= 15th Ward (Syracuse, New York) =

Neighborhood in Syracuse, New York

The 15th Ward was a predominantly black historical neighborhood in the city of Syracuse, New York. Located in the central part of the city, the district played a crucial role in the demographic and social landscape of Syracuse from the early 1900’s until the early 1960’s. Making up nearly 90% of the African-American population within Syracuse. Consisting of not only dozens of black owned businesses and homes, but Jewish neighborhoods as well. The 15th ward became a refuge for many African-Americans before it was demolished during the urban renewal projects of the 1950s and 1960s. The ward created a safe space for African-Americans during an extremely oppressive time, facing so many challenges and obstacles both nationwide and locally.

== History ==

The 15th Ward was originally a densely populated area that emerged in the early 19th century located in the southeastern part of Syracuse, bounded roughly by Erie Boulevard East, South State Street, East Fayette Street, and South Townsend Street. The 15th ward was heavily influenced and created from a widely adapted oppressive system in the US, redlining, which allowed people of color and many new Americans only very limited housing in specific parts of the city, such as the 15th Ward. The ward was not only a home to African-Americans, but for many new Americans (Irish, Italian, and Polish immigrants) and a fairly large population of Jewish people as well.

Throughout the early and mid-20th century, the ward served as a hub for African American culture and life in Syracuse. Primarily due to the influx of millions of African-Americans fleeing the south of the United States during a time of mass migration known as the Great Migration. The ward became known for its vibrant African-American community, while fostering a space for a chance at black financial success and social acceptance. However, many of the African-Americans fleeing the south describe the city as “no different” or “just as bad” as the south. Many stated how they felt like they were only accepted and allowed to work in the colored part of the city (15th Ward). This prompted the ward to be deemed as a working class district. Leading to the creation of black business in a predominantly white city, which was almost an impossible task for many African-American citizens during the time period in all parts of the country.

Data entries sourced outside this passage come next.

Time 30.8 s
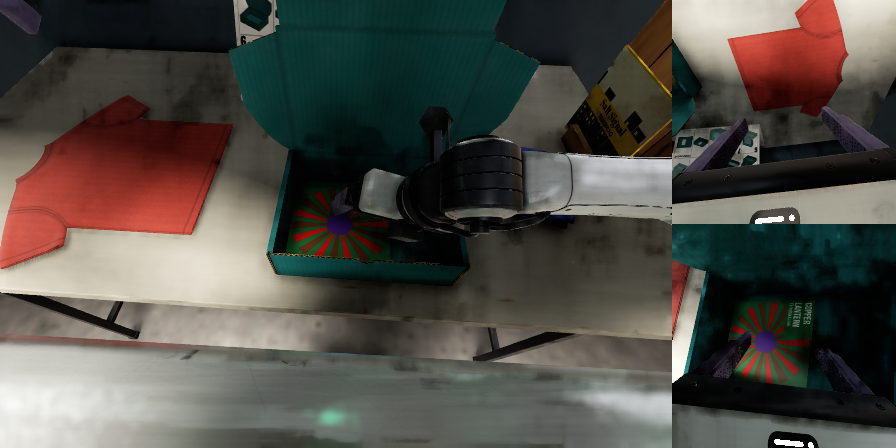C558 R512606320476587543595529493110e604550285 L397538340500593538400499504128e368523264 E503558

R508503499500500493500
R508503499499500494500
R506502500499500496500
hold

However, the neighborhood underwent significant changes in the 1950’s and 1960’s due to urban renewal projects, specifically the construction of interstate-81. The project allowed the construction of Interstate-81 through the center of the city, exactly where the 15th Ward was located. These projects were allowed to happen due to the lack of African-American official representation, which led to the involvement of a certain civil right movement organization. There were also several protests against the destruction of the 15th ward by members of the community, students of Syracuse University, and members of the civil rights movement. These projects were aimed at revitalizing the city, leading to the displacement of 75% of the ward's residents and the demolition of a large portion of the ward's historical structures. Structures such as black owned business, home, and churches. Many of the ward residents were placed into some of the earliest housing projects in the United states, specifically Pioneer Homes, which is directly next to Interstate- 81.

== Demographic ==

Historically, the 15th Ward was predominantly African American, but with a mix of other cultures and ethnic backgrounds (Italians, Irish, and Polish), including a significant Jewish population. The area was known for its very close knit community bonds and a strong sense of neighborhood identity, described as everyone knowing each other. But, there was a drastic increase in the population of African-Americans in the 15th Ward during the shift from the 19th century to the 20th century, due to the mass of people fleeing the south during the Great Migration.

== Current Status ==
Today, the 15th Ward has transformed significantly. While it tries to maintain the elements of its rich cultural heritage, much of the area has been developed into commercial and residential properties, reflecting broader urban development trends seen in many other urban places throughout the United States. For instance, the Pioneer Homes housing project located within the reminiscence of the 15th ward. This housing project today consists of predominantly African Americans, and is located directly next to I-81. Due to the proximity of pioneer homes to I-81, many residents are subject to air pollution and a lack of grocery stores within the area, creating a food desert and an increase of reports of lung infections and asthma.

However, recent developments have decided that I-81 has reached the end of its life and has to be taken down. Due to this there have been attempts and efforts to commemorate the historical importance of the 15th Ward which are evident in local initiatives and cultural programs, as well as being given federal funding to start a "new 15th ward" public housing project. This project is intended to create better affordable public housing as well as creating a workforce development initiative through impoverished parts of the city, such as pioneer homes. These initiatives and programs are aimed to both bring awareness and to preserve the memory of the vibrant past of the 15th ward.